アンカリング効果とは?
アンカリング効果とは、ある未知の数値を見積もる前に、何らかの特定の数値を示されると、見積もった数値が、示された何らかの特定の数値の近くにとどまってしまう現象をいいます。
アンカリング効果により、人間の判断は、明らかに無関係な数字に左右されることが分かっています。
以下の実験を見てもらうと、アンカリング効果を理解できます。
経済学者ダニエル・カーネマンらの円盤実験
実験内容
① 回転式の抽選用の円盤を用意する(年末ジャンボ宝くじの当たり番号を決めるときに使うような円盤)。
② 円盤には0~100までの数字が書かれているが、一つの円盤は必ず10で、もう一つの円盤は必ず65で止まるようになっている。
③ 被験者を2つのグループに分け、円盤を回し、止まったときの数字をメモするように指示する。
④ 円盤は、片方のグループでは10で、もう片方のグループでは65で止まる。
⑤ その後に、被験者に「国連加盟国に占めるアフリカ諸国の比率はどのくらいですか?」と質問する。
実験結果
円盤で10を見せられたグループが答えた比率は、平均で25%だった。
円盤で65を見せられたグループが答えた比率は、平均で45%だった。
考察
円盤で示された数字は、「国連加盟国に占めるアフリカ諸国の比率」とは無関係であり、この数字が何かの役に立つことはありません。

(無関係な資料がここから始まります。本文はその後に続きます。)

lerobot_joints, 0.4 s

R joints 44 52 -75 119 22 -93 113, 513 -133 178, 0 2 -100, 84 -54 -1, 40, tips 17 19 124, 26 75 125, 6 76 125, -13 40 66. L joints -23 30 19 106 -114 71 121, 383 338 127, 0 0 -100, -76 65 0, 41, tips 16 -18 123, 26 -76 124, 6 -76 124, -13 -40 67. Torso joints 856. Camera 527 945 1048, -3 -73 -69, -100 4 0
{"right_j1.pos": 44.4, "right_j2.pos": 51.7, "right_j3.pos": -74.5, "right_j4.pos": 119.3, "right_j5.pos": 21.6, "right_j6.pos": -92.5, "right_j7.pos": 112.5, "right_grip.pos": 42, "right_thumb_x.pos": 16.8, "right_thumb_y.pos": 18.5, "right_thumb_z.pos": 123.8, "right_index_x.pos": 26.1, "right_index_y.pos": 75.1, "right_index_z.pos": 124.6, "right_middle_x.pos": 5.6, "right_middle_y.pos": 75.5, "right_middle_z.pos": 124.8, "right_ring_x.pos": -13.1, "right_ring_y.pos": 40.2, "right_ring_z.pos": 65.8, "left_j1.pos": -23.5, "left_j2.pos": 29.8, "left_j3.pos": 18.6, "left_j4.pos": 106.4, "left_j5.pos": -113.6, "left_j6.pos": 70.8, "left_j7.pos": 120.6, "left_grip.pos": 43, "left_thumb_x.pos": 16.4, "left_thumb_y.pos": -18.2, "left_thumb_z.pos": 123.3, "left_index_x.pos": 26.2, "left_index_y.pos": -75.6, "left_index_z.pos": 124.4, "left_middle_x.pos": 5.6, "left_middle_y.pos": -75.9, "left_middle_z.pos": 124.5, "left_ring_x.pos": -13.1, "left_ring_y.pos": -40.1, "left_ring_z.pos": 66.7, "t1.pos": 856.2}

にもかかわらず、被験者は円盤で示された数字が頭に残り、その数字にひっぱられて答えを出してしまったということです。
この現象が、アンカリング効果です。
海に浮かぶ船を、その場から動きずらくするために、海底の地面に錨(いかり)を打ちます。
この錨をアンカーといいます。
アンカーを打った船はその場にとどまります。
アンカリング効果は、アンカーが語源となっています。
アンカリング効果は日常的に起こっている
アンカリング効果は、日常的に起こっています。
事がある都度、アンカリング効果を意識できると、アンカリング効果にハマるのを回避できる可能性が高まります。
買い物
最初のアンカーは絶大な効果をもっています。
家電屋で大型テレビを買う時に、店員から「49万円です」と提示されたら、その価格で最初のアンカーが打たれます。
客は、49万円を軸にして、そこからいくら値引きできるかという交渉を始めます。
結果、客は、5万円を値引くこができたとします。
客は、その店で、49万で売られている大型テレビを、44万円で買うことができ、満足します。
しかし、ネットでは、同等クラスのテレビが30万円代で売られているなんてことは、ざらにあります。
49万円でアンカーを打たれていることに気づかない客は、44万円の価格に満足してしまうのです。
消費税
「ヨーロッパ諸国の消費税は25%前後です」
消費税率の増税が行われるときには、この手の言葉がアンカーとして、国民の脳内に打ち込まれます。
このアンカーにより、国民は、「ヨーロッパの消費税率25%くらいなら、日本の10%は、まだマシか。」という考えをもちます。
政治家は、ヨーロッパの高い消費税率をアンカーとして打つことで、国民を納得させ、デモや政権交代が起こらないように画策します。
「ヨーロッパ諸国の消費税は25%前後です」というアンカーが有効に作用するうちは、まだまだ消費税は上げられる可能性があります。
アンカリング効果が起こる理由
アンカリング効果が起こる理由は、人の脳が、連想により思考を行う作りになっているためです。
具体的には、脳は、最初に思い浮かんだことがまた別のことを呼び起こし、頭の中に次から次へと思考が展開されていく作りになっています。
この思考プロセスを連想活性化といいます。
(連想活性化については、「連想活性化とは?~人の思考は連想で行われる~」で詳しく書いています)
この連想活性化から、アンカリング効果が形成されます。
先ほどの大型テレビの例いうなら、最初に店員に提示された49万円から、妥当な割引価格を連想し、44万円で納得したという思考の流れが形成されています。
まとめ
まずは、日常生活において、アンカリング効果が起こっていることを知ることが大切です。
「どんなものでもアンカリング効果を及ぼす」と肝に銘じ、何らかの数字が示されたときは、アンカリング効果の発動を意識できることが重要になります。